Sergei Roldugin, a close friend of Vladimir Putin and an inexplicably wealthy musician, gave a performance in Palmyra in May after the ancient city was liberated from Islamic State control. Beyond simply a celebration of Russian success in the military response to Isis, the spectacle could be interpreted as a public display of the president’s continued affection for the cellist, despite all that offshore awkwardness that exposed Roldugin’s links to Putin’s hidden fortune. Isis was reported to have retaken the city early this month.
At the time the Panama Papers were published, Ukip financier Arron Banks was having a jolly time campaigning for Britain to leave the European Union and wasn’t about to let journalists spoil his fun by reporting on PRI Holdings Limited. PRI Holdings? Nothing to do with me! You’ll be hearing from my lawyers, sir!
Banks later published a sort of self-congratulatory EU referendum diary, in which his entry for 5 April 2016 suggests that this steadfast denial might not have been entirely accurate.
“At first I denied having anything to do with it as it just didn’t ring any bells,” he explained. “However, I got someone at the office to look into it and discovered that we did actually use a law firm to set up a couple of companies for a project that didn’t end up happening.” Banks was “thousands of miles away on a boat in the British Virgin Islands” at the time, where it’s probably quite easy to forget about offshore companies.
The then prime minister’s four days of April prevarication over how to respond to the discovery of his father’s offshore fund in the Panama Papers was widely described as his “worst week ever”, which seems naive, post-everything else in 2016, but felt reasonable at the time.

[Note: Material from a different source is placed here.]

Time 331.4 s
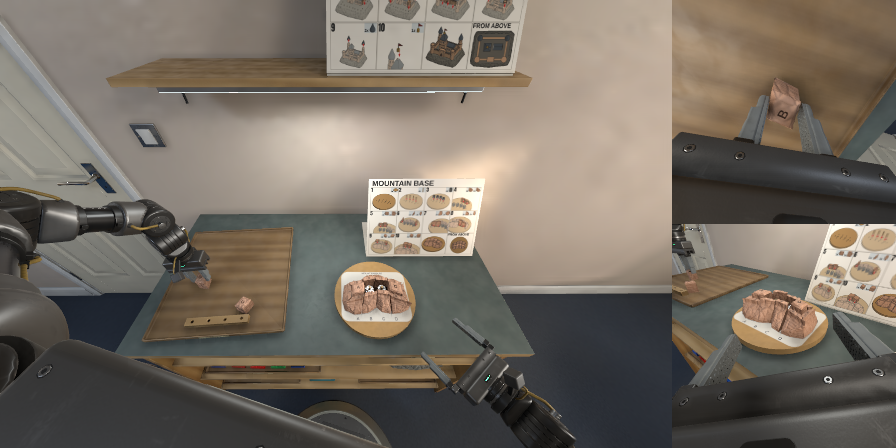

In his rushed-out political memoirs, Cameron’s media adviser Craig Oliver revealed that he was worried the PM might have to resign over the scandal, and that Cameron had also invested “in something called the Vietnamese Enterprise Fund”. Oliver describes a remarkably chaotic press operation, with the Camerons spending hours on the phone with accountants and Oliver not actually discovering the PM had owned offshore shares until two days after the story first broke.
Mossack Fonseca, the offshore services firm at the centre of the entire scandal, continues to operate. The British Virgin Islands, where it incorporated most of its clients’ companies, administered a “record” fine of just under $500,000 (£404,000) and cheerfully allowed them to continue incorporating new shell companies.
However, the firm, which continues to insist it did nothing wrong, has had nine of its offices around the world, including in Jersey, Guernsey and the Isle of Man, closed down. Several of its staff have been arrested, including one junior Venezuelan employee currently being held in a military prison in Caracas.